Sixth, the challenge to find the line between aggressive competition on the one hand versus unlawful maintaining of monopoly on the other: Examples of unlawful conduct by a monopolist include (i) using market power to force customers or suppliers not to deal with competitors; (ii) long term exclusive dealing agreements which foreclose a distribution outlet or a necessary input to competitors; (iii) tying, i.e., selling a popular product only on the condition that the buyer also purchase an undesired product; (iv) loyalty discounts paid at the end of a year on condition that a customer not deal with a competitor; (v) predatory pricing, i.e., selling below marginal or average variable cost so as to drive a competing supplier out of business and then reap high prices; (vi) a course of anticompetitive acquisitions, buying up competitors to eliminate their threats to your market power. The FTC complaint alleges (i) and (vi).

With respect to (i) it will have to meet the very strict requirements to show that unilateral denial of access violated the antitrust law.  Denials of access have been actionable only where there has been an ongoing course of dealing between a monopolist and a smaller competitor, the smaller company needed access to the monopolist’s facility in order to survive, and no reason for the denial of access can be found other than to eliminate the smaller company as a competitor. FaceBook was not required to allow competitors to free ride on its investments. 

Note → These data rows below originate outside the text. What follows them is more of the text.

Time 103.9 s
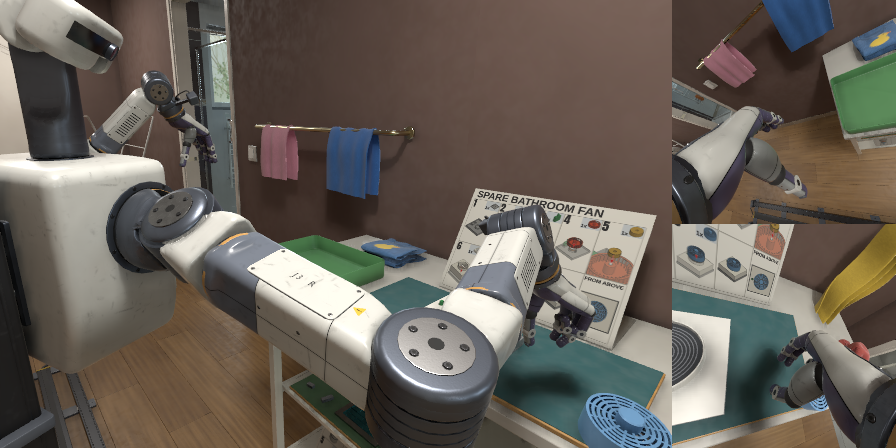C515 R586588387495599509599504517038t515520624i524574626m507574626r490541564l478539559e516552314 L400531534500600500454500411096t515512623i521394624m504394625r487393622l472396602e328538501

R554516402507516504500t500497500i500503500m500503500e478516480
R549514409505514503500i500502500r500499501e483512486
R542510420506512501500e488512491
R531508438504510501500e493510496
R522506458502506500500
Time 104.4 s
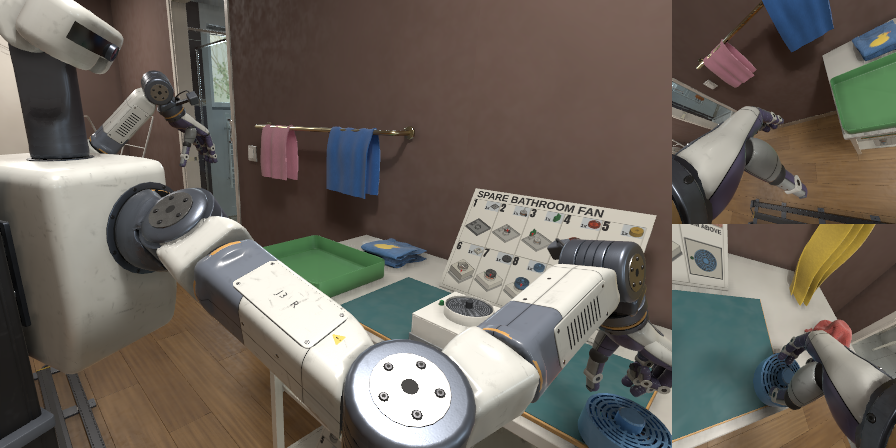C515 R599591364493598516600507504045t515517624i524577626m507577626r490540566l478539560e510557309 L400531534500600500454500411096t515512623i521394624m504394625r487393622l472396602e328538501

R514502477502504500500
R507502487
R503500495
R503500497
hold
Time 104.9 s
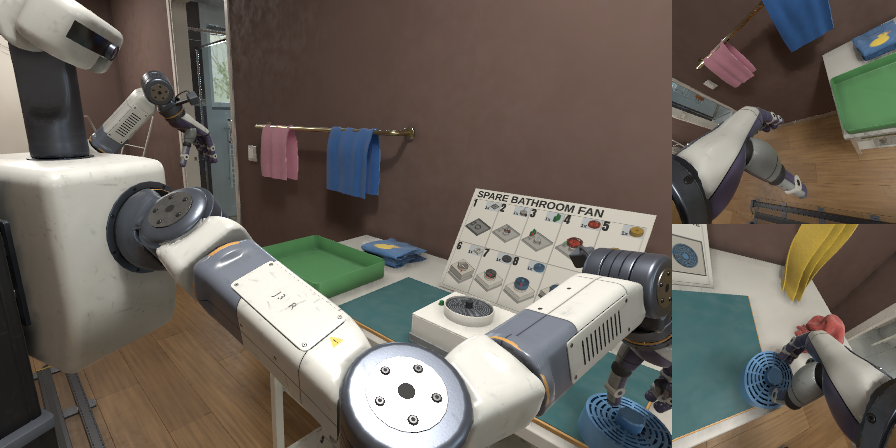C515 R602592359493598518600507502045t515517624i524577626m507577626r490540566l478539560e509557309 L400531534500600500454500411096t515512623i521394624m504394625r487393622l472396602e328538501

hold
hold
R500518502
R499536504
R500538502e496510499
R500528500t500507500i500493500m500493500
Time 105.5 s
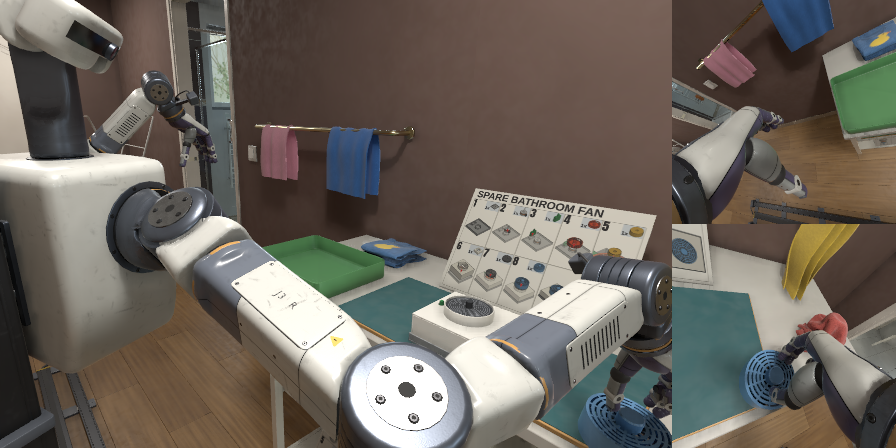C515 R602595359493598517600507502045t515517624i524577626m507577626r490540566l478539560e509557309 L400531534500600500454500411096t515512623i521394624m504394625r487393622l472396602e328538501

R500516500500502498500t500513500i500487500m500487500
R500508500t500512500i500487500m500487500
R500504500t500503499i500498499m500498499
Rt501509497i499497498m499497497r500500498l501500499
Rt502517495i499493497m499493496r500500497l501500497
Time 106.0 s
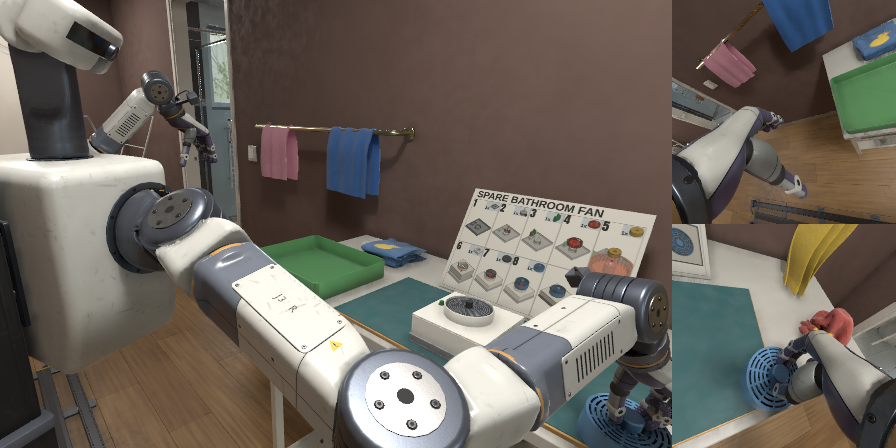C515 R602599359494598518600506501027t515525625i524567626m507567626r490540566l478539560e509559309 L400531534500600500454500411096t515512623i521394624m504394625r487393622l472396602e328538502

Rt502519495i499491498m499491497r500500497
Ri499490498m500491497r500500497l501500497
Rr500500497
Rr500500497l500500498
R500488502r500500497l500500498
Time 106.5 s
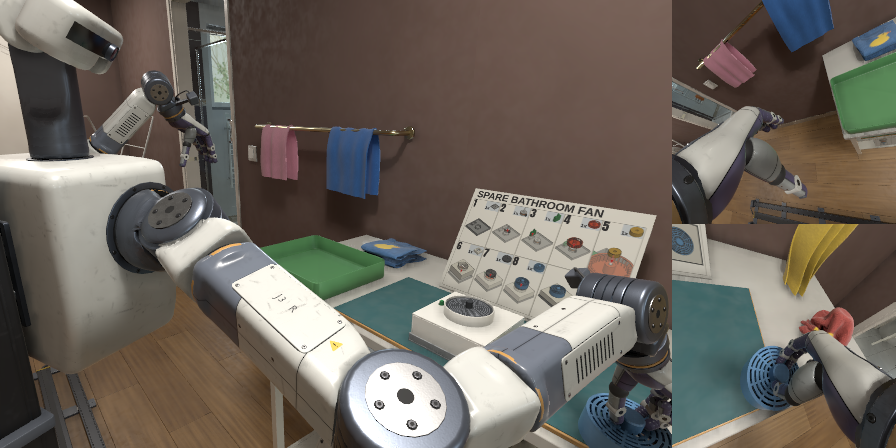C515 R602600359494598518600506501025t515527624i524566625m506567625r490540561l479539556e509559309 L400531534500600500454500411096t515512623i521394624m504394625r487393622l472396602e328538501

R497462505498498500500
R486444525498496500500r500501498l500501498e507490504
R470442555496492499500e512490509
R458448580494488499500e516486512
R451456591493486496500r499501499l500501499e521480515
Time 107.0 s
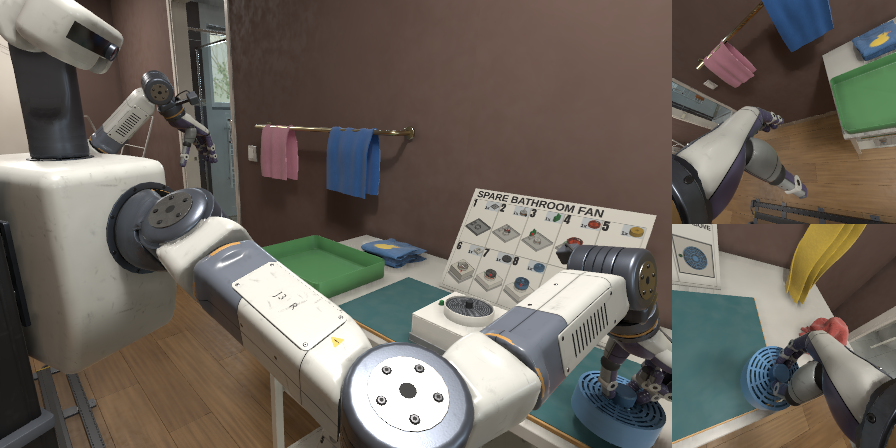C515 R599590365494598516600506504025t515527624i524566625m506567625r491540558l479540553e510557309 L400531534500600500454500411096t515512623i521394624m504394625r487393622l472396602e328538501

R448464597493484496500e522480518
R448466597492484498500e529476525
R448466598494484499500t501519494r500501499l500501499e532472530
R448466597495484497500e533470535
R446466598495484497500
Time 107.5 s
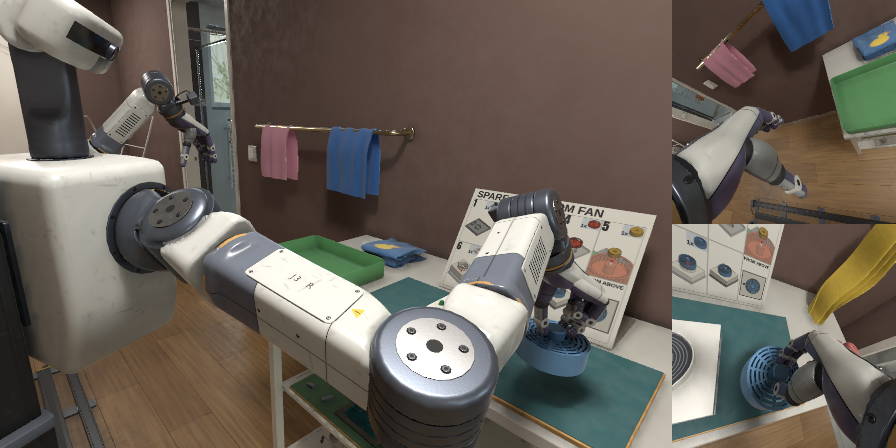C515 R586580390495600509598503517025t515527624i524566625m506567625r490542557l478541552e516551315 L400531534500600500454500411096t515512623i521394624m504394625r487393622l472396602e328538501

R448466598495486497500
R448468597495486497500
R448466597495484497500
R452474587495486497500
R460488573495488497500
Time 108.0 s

With respect to (vi) the FTC will have to overcome arguments that in 2012 and 2014 that these were product extension mergers and that the offerings Facebook was working on were not likely to succeed by themselves, tech markets were changing rapidly, and that by giving Instagram and WhatsApp access to Facebook’s resources and global reach, the acquired products could be vastly improved.

All of this assumes that the relevant market for these purposes is personal social networking. FaceBook is challenging this as a threshold matter. The FTC will have to contend with arguments that consumers use other ways to share photos and personal information, and advertisers use targeted digital advertising as only one way to reach consumers. FaceBook will have to deal with the statements in emails of its executives about the market in which they operate. These emails are not random thoughts; they are statements by people who are in the best position to know the market in which they work.

Admittedly, the case is in its early stage. A motion to dismiss is not yet fully briefed or argued, and we have no way of knowing what evidence the agency might possess or what the Federal Court discovery process might unearth. The reactions I describe are based only on my reading of the complaint and my knowledge of antitrust law acquired over 45 years of practice. My views could later be proven wrong.